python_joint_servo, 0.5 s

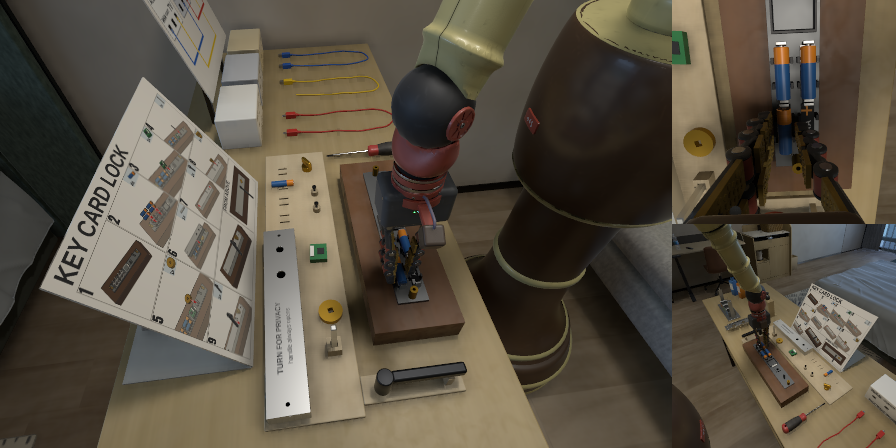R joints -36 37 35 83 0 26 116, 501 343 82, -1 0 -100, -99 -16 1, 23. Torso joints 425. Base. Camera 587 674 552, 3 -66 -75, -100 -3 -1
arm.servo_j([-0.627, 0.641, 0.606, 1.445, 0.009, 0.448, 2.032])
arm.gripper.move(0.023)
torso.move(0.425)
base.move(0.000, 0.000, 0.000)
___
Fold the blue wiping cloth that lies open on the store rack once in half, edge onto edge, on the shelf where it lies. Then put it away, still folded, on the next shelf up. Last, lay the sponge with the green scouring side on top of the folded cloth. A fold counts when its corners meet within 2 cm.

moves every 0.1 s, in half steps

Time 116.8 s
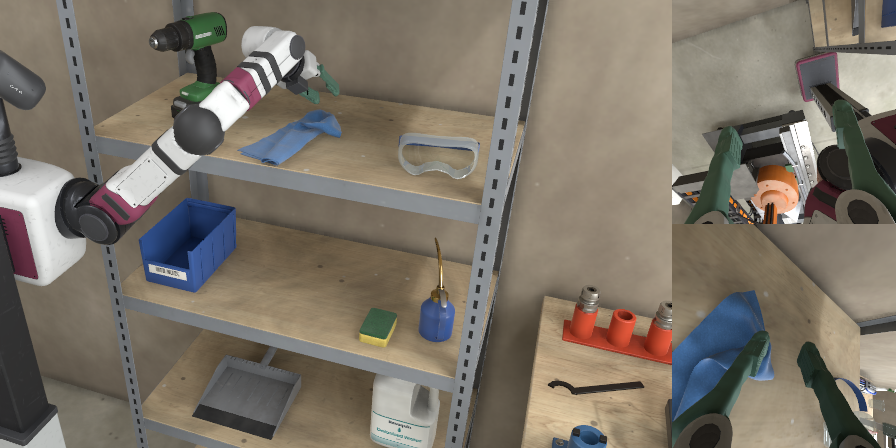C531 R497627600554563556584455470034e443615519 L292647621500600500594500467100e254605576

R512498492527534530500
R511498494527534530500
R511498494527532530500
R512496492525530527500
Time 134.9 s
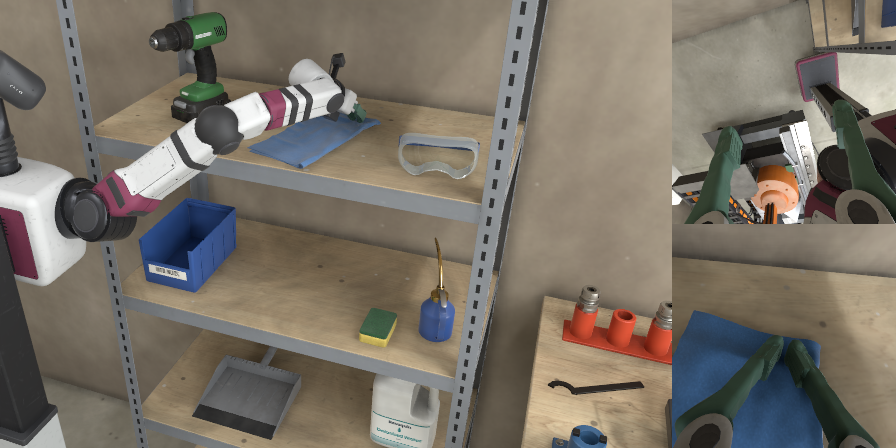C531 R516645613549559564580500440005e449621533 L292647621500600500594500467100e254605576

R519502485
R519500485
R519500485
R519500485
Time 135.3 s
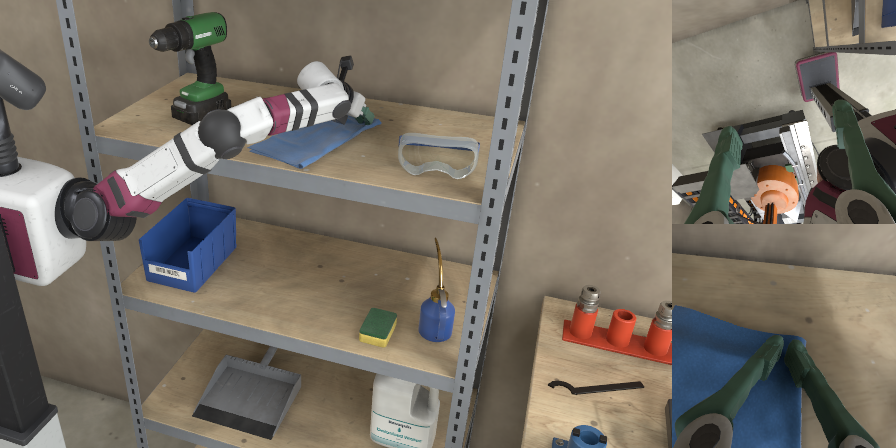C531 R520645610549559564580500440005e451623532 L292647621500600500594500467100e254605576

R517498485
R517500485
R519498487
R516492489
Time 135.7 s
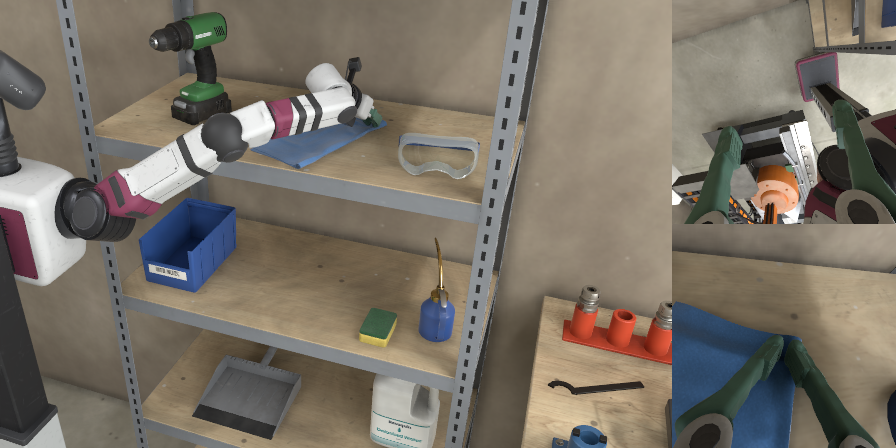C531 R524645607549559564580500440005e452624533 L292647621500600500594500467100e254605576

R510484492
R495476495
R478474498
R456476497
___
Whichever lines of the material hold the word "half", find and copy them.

Fold the blue wiping cloth that lies open on the store rack once in half, edge onto edge, on the shelf where it lies. Then put it away, still folded, on the next shelf up. Last, lay the sponge with the green scouring side on top of the folded cloth. A fold counts when its corners meet within 2 cm.
moves every 0.1 s, in half steps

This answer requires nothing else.